“How can I teach on top of a bomb?!” wails Nick, the harried
hero of Brad Birch’s new play The Brink. A secondary school
history teacher, Nick has been experiencing weird dreams which seem to portend
some imminent catastrophe. Stress and depression are variously diagnosed and
dismissed as the causes by his girlfriend Chloe and his colleague Jo. But
Nick’s visions appear to have an all-too-real root when the school’s slightly
loopy Head, Mr. Boyd, lets slip that there’s an unexploded bomb under the
playing field, a revelation which sends Nick into a tailspin of anxiety, shared
only, it seems, by the sympathetic student, Jessica, in whom he (sort of) confides.

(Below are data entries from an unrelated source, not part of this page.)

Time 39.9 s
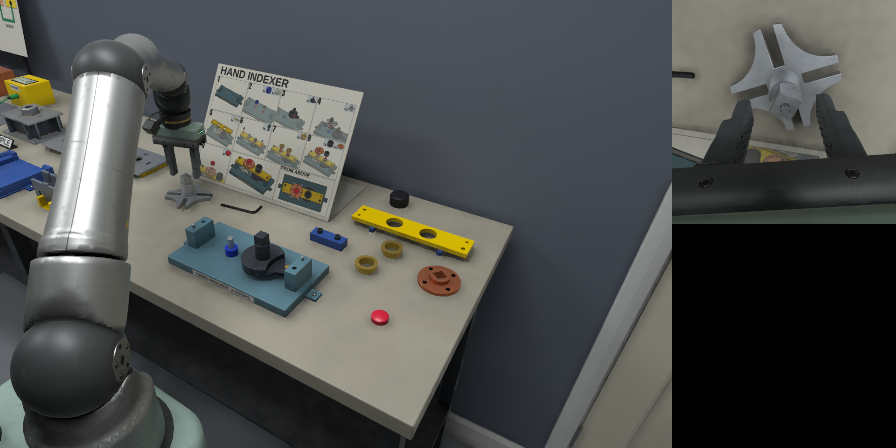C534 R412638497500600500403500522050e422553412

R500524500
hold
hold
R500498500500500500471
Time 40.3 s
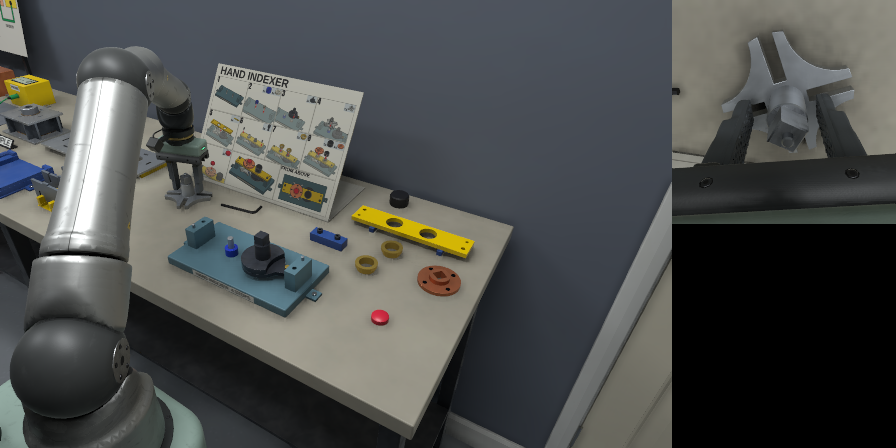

There’s considerable buzz already around The
Brink, which is receiving its premiere at the Orange Tree, in a
production by Mel Hillyard, who’s directing the piece as recipient of the J.P. Morgan
Award for Emerging Director. With a crisp design by Hyemi Shin (in which glowing
blocks are the only props) and Bowie’s
“"Heroes"” on the soundtrack, the production looks set to capitalise on
the hipster-friendly hype of Alistair McDowall’s Pomona. There
are definitely some parallels between the two pieces: this, too, is very much a
young man’s play, with an attendant paranoia about power, some (overly-)broad
comic strokes, and a slightly studied opacity.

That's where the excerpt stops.